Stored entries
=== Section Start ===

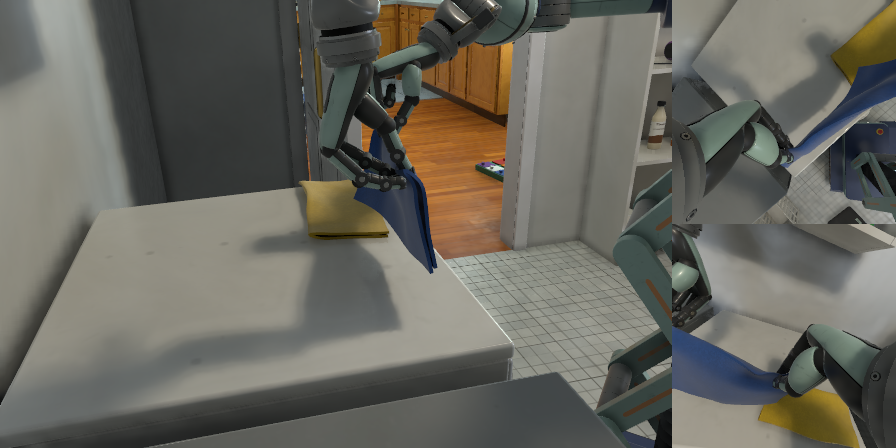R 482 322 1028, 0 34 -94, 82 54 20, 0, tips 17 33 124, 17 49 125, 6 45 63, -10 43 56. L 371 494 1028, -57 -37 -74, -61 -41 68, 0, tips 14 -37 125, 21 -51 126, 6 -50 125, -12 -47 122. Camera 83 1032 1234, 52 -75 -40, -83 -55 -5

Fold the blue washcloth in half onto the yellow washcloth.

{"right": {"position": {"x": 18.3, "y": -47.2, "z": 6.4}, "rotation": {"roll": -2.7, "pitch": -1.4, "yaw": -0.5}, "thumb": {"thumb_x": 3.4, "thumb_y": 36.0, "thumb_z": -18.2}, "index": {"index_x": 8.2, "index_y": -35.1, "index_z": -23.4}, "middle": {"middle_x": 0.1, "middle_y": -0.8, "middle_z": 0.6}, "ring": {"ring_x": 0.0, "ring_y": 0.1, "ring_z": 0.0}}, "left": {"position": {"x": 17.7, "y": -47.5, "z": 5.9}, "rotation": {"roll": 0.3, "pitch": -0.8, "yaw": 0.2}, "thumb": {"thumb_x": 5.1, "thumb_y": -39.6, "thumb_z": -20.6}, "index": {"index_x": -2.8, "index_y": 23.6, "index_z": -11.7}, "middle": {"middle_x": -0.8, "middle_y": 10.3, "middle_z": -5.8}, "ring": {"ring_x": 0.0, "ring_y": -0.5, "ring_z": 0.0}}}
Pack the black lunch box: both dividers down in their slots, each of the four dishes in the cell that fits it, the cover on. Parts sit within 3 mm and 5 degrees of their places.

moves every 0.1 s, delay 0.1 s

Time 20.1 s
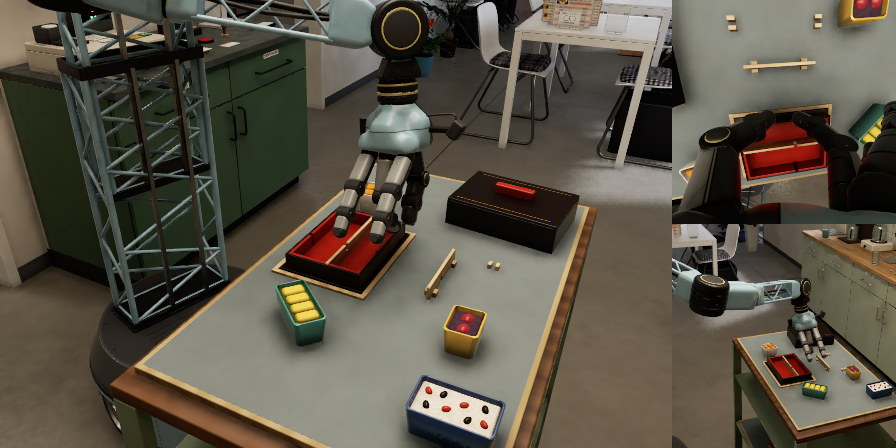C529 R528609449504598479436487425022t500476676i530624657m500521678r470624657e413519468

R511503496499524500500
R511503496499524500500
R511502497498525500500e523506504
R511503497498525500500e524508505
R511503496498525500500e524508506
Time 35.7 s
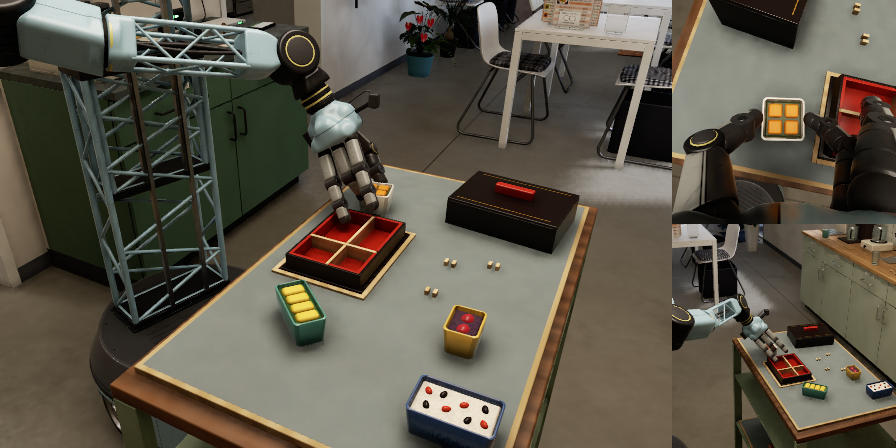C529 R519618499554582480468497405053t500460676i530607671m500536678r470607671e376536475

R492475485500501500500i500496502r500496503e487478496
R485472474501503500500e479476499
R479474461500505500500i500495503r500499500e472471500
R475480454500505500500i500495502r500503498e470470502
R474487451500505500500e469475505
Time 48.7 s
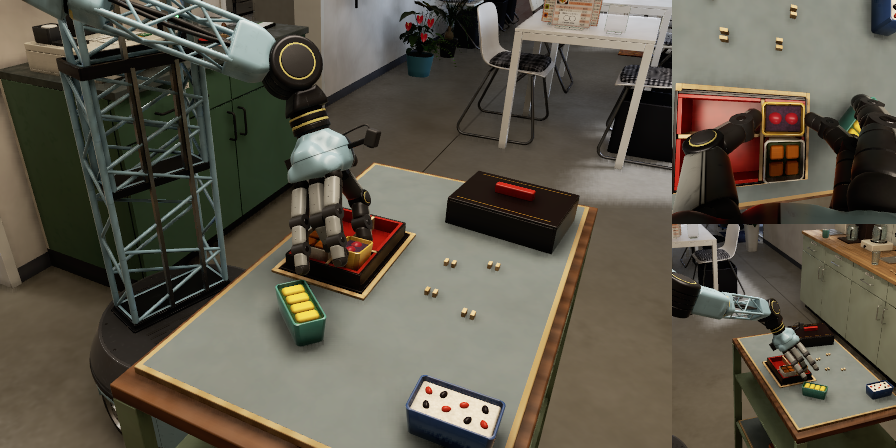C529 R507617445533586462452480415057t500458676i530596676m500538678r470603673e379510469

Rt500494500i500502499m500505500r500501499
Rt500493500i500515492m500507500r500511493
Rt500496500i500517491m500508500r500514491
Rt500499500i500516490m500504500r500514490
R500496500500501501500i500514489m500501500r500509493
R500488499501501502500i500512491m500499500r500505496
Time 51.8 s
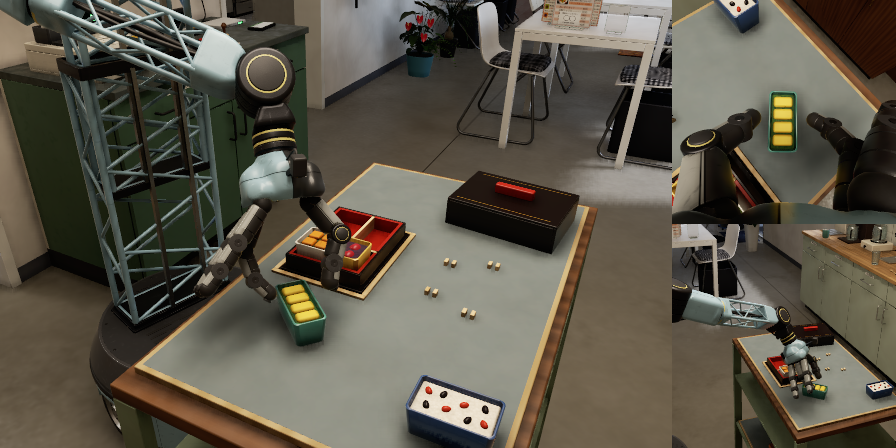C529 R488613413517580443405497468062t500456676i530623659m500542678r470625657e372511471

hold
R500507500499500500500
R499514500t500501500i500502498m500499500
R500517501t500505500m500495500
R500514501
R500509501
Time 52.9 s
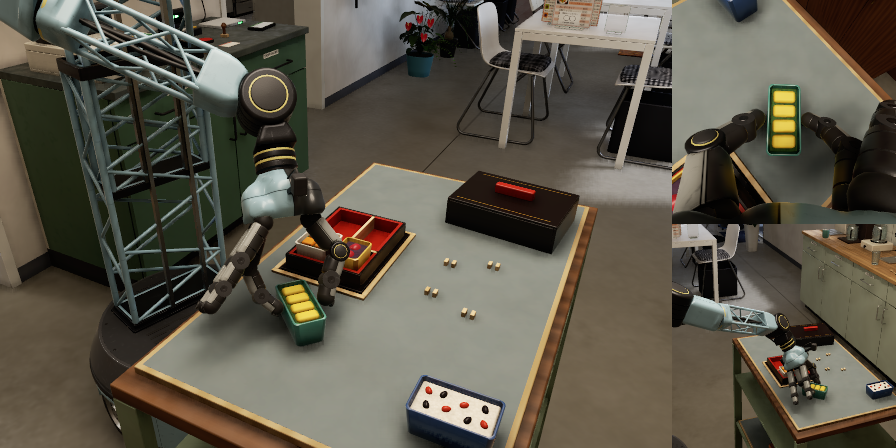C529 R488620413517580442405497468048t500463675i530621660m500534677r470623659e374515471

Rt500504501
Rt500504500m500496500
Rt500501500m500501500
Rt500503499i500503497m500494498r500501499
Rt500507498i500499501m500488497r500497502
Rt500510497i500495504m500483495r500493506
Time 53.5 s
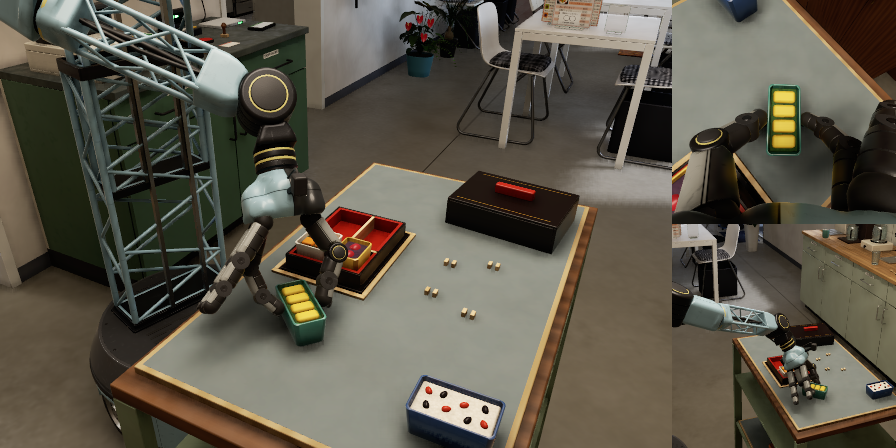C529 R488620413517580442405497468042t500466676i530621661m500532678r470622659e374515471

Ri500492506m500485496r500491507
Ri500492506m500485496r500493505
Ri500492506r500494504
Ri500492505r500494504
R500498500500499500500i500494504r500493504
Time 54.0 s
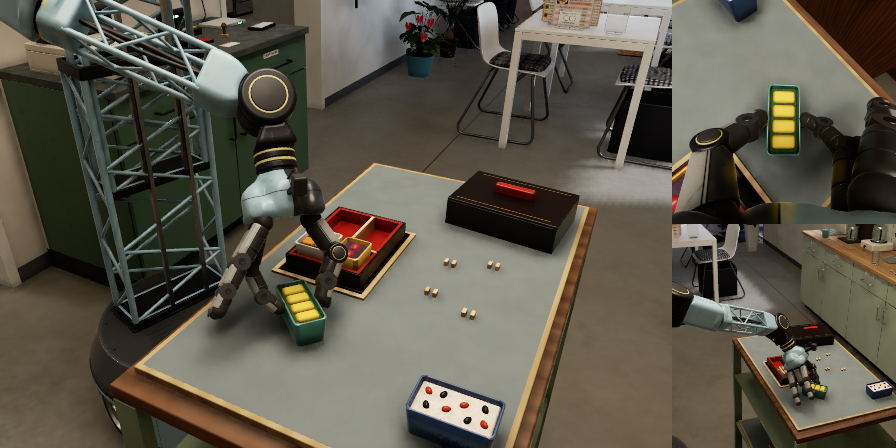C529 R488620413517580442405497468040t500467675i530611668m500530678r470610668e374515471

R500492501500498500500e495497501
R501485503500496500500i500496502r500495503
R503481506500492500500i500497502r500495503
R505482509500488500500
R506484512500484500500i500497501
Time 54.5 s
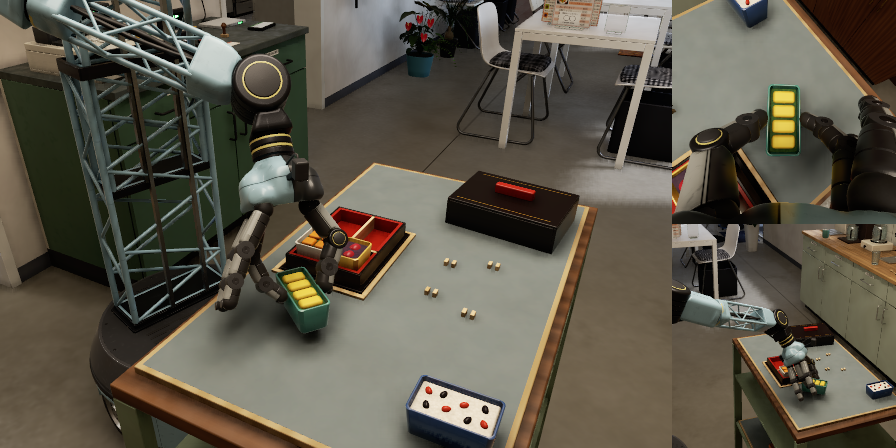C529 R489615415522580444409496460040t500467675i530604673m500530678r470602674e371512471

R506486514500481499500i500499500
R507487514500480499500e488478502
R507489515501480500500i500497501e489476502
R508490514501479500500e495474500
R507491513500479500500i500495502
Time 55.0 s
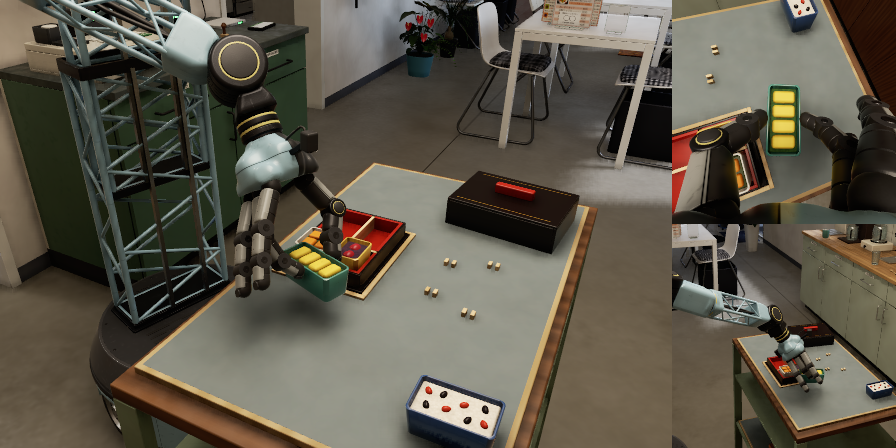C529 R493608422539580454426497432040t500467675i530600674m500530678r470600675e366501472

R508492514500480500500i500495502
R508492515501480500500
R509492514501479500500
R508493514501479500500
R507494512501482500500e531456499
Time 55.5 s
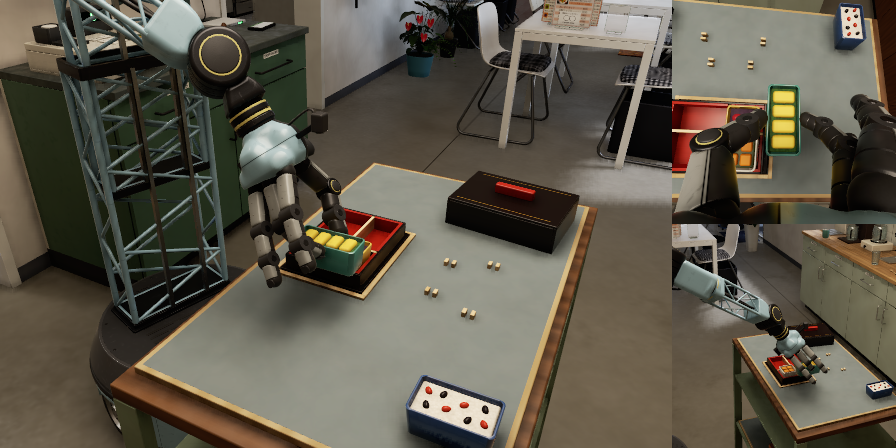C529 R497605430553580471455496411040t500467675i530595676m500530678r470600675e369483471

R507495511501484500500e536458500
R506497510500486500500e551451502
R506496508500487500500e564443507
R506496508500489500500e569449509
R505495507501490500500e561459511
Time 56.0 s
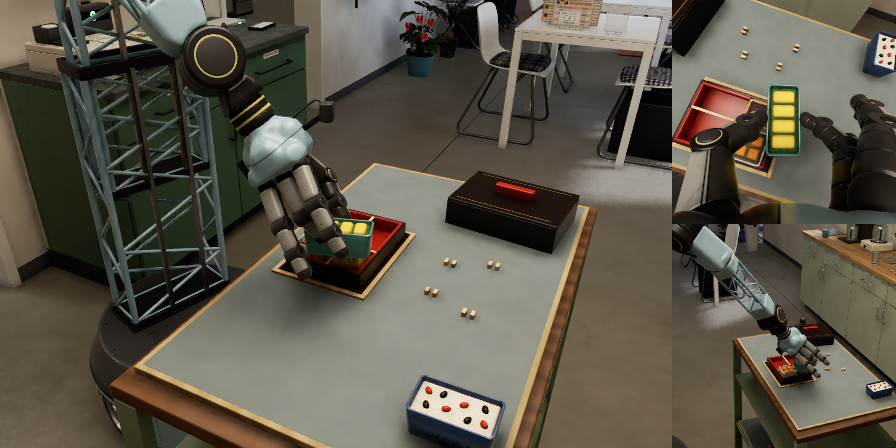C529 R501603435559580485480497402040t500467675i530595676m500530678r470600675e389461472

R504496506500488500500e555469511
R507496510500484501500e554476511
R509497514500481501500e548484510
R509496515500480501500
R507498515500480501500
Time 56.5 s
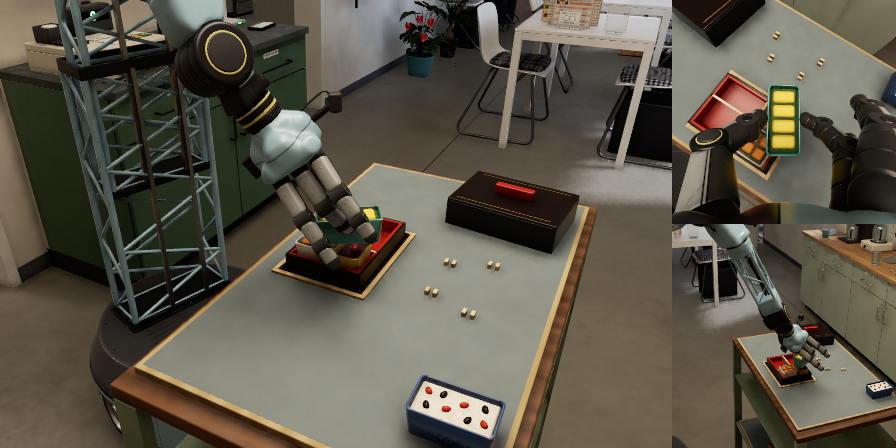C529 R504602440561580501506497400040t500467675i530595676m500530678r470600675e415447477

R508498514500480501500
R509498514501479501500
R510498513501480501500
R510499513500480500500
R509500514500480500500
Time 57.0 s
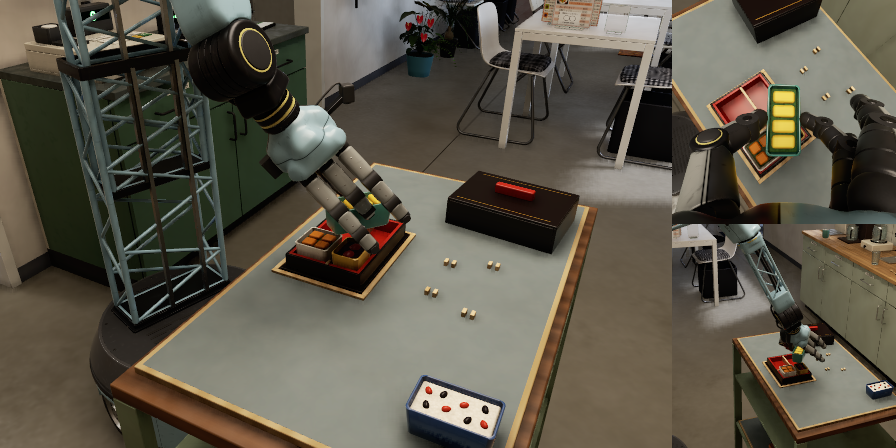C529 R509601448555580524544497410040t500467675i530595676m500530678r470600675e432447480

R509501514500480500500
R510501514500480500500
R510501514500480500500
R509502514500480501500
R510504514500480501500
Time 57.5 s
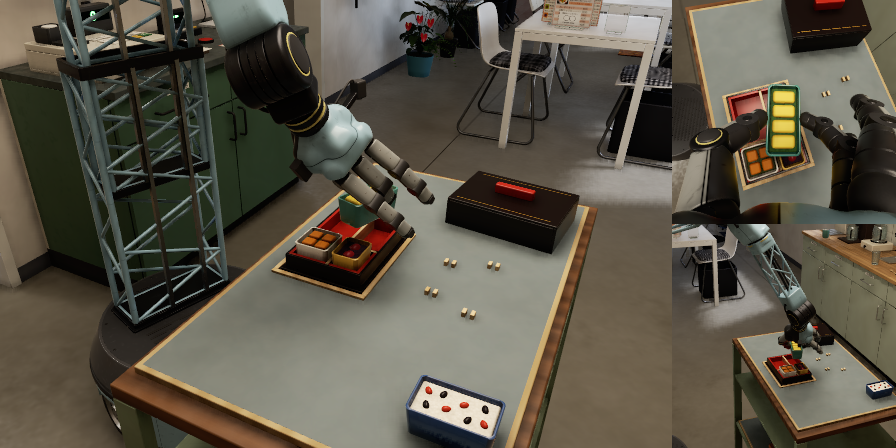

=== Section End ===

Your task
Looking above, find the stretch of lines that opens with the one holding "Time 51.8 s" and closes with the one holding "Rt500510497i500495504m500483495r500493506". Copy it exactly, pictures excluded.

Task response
Time 51.8 s
C529 R488613413517580443405497468062t500456676i530623659m500542678r470625657e372511471

hold
R500507500499500500500
R499514500t500501500i500502498m500499500
R500517501t500505500m500495500
R500514501
R500509501
Time 52.9 s
C529 R488620413517580442405497468048t500463675i530621660m500534677r470623659e374515471

Rt500504501
Rt500504500m500496500
Rt500501500m500501500
Rt500503499i500503497m500494498r500501499
Rt500507498i500499501m500488497r500497502
Rt500510497i500495504m500483495r500493506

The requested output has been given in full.